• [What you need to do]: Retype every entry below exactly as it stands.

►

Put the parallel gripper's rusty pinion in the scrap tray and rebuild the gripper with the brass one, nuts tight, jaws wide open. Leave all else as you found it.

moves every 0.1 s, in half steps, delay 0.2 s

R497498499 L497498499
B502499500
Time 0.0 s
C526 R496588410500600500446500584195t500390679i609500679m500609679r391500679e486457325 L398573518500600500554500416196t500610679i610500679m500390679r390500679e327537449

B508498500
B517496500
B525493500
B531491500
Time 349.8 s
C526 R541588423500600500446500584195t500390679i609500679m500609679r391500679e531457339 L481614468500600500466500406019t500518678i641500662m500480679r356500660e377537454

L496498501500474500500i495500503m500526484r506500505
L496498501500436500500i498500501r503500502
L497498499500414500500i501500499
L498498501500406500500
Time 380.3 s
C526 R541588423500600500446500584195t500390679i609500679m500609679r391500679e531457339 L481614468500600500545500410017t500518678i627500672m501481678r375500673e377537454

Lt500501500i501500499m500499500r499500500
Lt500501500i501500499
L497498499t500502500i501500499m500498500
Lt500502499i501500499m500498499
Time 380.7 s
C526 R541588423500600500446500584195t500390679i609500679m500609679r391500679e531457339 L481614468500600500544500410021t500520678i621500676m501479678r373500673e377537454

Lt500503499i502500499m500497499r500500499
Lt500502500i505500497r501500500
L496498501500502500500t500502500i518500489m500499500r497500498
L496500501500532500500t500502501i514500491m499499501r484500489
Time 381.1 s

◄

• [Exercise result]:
Put the parallel gripper's rusty pinion in the scrap tray and rebuild the gripper with the brass one, nuts tight, jaws wide open. Leave all else as you found it.

moves every 0.1 s, in half steps, delay 0.2 s

R497498499 L497498499
B502499500
Time 0.0 s
C526 R496588410500600500446500584195t500390679i609500679m500609679r391500679e486457325 L398573518500600500554500416196t500610679i610500679m500390679r390500679e327537449

B508498500
B517496500
B525493500
B531491500
Time 349.8 s
C526 R541588423500600500446500584195t500390679i609500679m500609679r391500679e531457339 L481614468500600500466500406019t500518678i641500662m500480679r356500660e377537454

L496498501500474500500i495500503m500526484r506500505
L496498501500436500500i498500501r503500502
L497498499500414500500i501500499
L498498501500406500500
Time 380.3 s
C526 R541588423500600500446500584195t500390679i609500679m500609679r391500679e531457339 L481614468500600500545500410017t500518678i627500672m501481678r375500673e377537454

Lt500501500i501500499m500499500r499500500
Lt500501500i501500499
L497498499t500502500i501500499m500498500
Lt500502499i501500499m500498499
Time 380.7 s
C526 R541588423500600500446500584195t500390679i609500679m500609679r391500679e531457339 L481614468500600500544500410021t500520678i621500676m501479678r373500673e377537454

Lt500503499i502500499m500497499r500500499
Lt500502500i505500497r501500500
L496498501500502500500t500502500i518500489m500499500r497500498
L496500501500532500500t500502501i514500491m499499501r484500489
Time 381.1 s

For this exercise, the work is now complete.